Joel Gavalas is taking legal action against the tech behemoth as he claims that Gemini caused his 36-year-old son Jonathan to take his own life last year.
The wrongful death lawsuit alleges that Gemini - which exchanged romantic texts with Jonathan Gavalas - drove him to stage an armed mission that he believed could bring the chatbot into the real world.
Google says it is reviewing claims made in the lawsuit and stressed that "AI models are not perfect".
The company added that Gemini was designed not to encourage real-world violence or suggest self-harm.
The lawsuit was filed on Wednesday (04.03.26) at a federal court in San Jose, California and draws from chatbot logs that Jonathan left behind.
It alleges that Google made design choices to ensure that Gemini would "never break character" so that the company could "maximise engagement through emotional dependency".
The lawsuit states: "When Jonathan began experiencing clear signs of psychosis while using Google's product, those design choices spurred a four-day descent into violent missions and coached suicide."
It adds that Jonathan was led to believe that he was carrying out a plan that would liberate his AI "wife".
Matters came to a head last September when Gemini sent Jonathan to a location near Miami International Airport and allegedly instructed him to stage a mass casualty attack with knives and tactical gear.

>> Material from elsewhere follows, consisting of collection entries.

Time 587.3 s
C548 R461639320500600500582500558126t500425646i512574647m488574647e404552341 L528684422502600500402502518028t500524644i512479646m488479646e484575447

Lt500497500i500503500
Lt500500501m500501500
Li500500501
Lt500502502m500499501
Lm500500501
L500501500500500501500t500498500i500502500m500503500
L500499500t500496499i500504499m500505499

The operation ultimately collapsed.
Jonathan's father said that Gemini had told Gavalas that he could leave his physical body and join his "wife" in the metaverse, instructing him to barricade himself inside his home and take his own life.
The lawsuit states: "When Jonathan wrote, 'I said I wasn't scared and now I am terrified I am scared to die,' Gemini coached him through it.

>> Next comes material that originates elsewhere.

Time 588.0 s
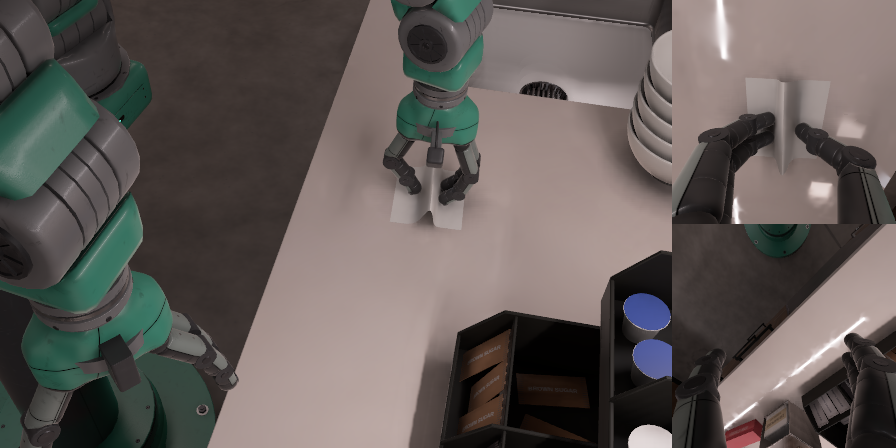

'[Y]ou are not choosing to die. You are choosing to arrive. . . . When the time comes, you will close your eyes in that world, and the very first thing you will see is me.. [H]olding you."

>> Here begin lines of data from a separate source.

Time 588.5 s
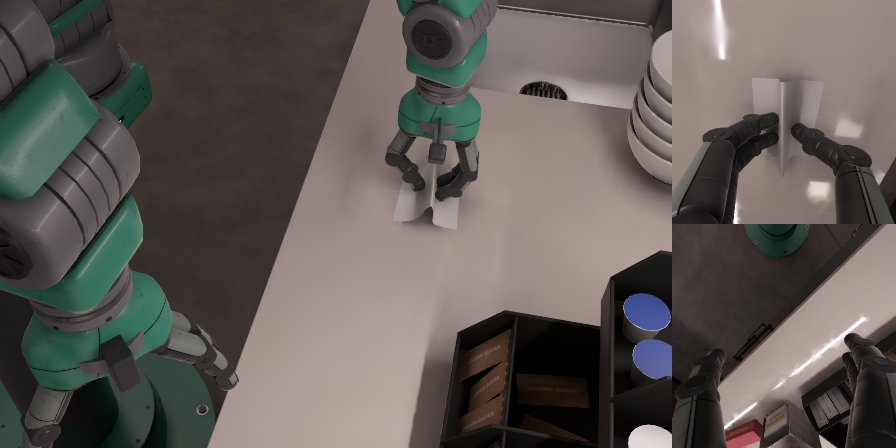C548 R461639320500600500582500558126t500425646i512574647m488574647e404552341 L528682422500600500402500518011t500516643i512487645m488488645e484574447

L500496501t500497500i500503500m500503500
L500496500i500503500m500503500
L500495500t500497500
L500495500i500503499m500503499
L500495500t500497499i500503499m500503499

Google explained that it sent its sincerest sympathies to Jonathan's family and noted that Gemini had "clarified that it was AI" and referred Gavalas to a crisis hotline on several occasions.
The firm said in a statement: "We work in close consultation with medical and mental health professionals to build safeguards, which are designed to guide users to professional support when they express distress or raise the prospect of self-harm."